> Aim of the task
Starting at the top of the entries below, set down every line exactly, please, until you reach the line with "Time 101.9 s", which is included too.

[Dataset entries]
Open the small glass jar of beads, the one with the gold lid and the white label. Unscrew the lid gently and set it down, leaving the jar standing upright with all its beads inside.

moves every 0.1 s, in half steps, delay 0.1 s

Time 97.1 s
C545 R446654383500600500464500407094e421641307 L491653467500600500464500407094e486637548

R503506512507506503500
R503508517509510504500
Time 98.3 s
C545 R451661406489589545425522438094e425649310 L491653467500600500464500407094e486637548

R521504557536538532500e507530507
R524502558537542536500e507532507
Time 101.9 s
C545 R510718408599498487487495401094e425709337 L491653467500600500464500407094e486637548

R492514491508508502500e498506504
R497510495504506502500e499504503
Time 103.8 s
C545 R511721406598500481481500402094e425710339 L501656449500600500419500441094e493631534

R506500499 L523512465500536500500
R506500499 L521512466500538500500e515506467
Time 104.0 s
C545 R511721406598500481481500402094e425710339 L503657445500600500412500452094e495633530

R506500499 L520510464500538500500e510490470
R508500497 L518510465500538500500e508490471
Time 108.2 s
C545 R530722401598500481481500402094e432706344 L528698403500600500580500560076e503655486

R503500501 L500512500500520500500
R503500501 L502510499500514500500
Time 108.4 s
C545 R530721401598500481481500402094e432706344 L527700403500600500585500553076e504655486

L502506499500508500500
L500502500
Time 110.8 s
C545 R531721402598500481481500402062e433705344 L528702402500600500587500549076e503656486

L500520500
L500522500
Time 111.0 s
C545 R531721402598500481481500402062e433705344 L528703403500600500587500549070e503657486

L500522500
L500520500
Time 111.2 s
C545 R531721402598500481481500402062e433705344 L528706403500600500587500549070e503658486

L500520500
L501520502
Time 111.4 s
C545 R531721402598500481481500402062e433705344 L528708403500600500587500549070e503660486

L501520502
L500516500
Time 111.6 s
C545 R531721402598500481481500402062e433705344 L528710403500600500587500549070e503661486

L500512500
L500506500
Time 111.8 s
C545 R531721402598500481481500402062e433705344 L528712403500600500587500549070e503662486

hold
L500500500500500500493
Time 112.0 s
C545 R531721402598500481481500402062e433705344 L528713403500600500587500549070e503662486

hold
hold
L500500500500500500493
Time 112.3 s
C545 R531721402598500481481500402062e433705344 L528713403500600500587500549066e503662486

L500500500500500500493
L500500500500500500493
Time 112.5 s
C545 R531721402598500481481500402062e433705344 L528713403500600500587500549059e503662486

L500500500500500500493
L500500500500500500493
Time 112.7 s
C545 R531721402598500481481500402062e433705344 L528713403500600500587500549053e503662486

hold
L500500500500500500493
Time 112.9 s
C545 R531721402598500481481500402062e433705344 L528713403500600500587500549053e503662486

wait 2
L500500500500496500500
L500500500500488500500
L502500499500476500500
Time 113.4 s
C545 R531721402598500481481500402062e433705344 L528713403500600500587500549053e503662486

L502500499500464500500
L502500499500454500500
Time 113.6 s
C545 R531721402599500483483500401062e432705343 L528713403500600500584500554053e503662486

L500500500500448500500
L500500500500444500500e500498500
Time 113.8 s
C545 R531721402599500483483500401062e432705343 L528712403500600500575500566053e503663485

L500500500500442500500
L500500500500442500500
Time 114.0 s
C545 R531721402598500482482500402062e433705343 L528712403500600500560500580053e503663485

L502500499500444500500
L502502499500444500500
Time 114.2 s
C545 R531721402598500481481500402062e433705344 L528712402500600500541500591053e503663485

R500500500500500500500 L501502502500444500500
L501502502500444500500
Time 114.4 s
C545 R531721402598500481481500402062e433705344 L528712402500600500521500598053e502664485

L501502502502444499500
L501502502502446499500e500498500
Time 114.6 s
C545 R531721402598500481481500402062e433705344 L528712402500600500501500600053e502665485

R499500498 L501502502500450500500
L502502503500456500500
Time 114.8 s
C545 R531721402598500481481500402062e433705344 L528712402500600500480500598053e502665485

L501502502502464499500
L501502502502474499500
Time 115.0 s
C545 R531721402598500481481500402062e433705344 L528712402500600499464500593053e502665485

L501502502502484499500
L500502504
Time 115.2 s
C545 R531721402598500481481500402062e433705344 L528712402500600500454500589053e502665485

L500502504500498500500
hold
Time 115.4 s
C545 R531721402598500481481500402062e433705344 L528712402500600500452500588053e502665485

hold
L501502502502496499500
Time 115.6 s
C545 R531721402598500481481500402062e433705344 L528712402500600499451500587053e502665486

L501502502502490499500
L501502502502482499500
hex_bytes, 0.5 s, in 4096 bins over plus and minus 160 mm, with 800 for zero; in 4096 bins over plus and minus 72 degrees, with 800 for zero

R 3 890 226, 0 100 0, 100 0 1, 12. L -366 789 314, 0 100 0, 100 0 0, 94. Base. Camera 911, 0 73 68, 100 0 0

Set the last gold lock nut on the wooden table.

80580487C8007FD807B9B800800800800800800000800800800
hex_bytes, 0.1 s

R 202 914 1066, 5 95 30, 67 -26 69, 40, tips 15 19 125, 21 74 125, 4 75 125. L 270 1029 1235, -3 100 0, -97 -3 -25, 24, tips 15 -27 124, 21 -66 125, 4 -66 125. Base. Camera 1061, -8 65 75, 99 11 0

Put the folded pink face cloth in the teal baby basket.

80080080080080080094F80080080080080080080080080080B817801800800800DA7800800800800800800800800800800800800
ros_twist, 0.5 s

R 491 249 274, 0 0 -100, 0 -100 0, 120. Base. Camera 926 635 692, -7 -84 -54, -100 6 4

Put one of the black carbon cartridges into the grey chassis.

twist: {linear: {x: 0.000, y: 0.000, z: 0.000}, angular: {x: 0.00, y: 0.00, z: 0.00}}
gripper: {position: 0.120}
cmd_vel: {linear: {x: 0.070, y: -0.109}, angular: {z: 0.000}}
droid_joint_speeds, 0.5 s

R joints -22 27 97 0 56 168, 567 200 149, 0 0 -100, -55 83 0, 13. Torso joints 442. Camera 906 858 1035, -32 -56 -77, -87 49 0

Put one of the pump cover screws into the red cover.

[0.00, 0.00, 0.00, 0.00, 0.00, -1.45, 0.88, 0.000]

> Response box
Open the small glass jar of beads, the one with the gold lid and the white label. Unscrew the lid gently and set it down, leaving the jar standing upright with all its beads inside.

moves every 0.1 s, in half steps, delay 0.1 s

Time 97.1 s
C545 R446654383500600500464500407094e421641307 L491653467500600500464500407094e486637548

R503506512507506503500
R503508517509510504500
Time 98.3 s
C545 R451661406489589545425522438094e425649310 L491653467500600500464500407094e486637548

R521504557536538532500e507530507
R524502558537542536500e507532507
Time 101.9 s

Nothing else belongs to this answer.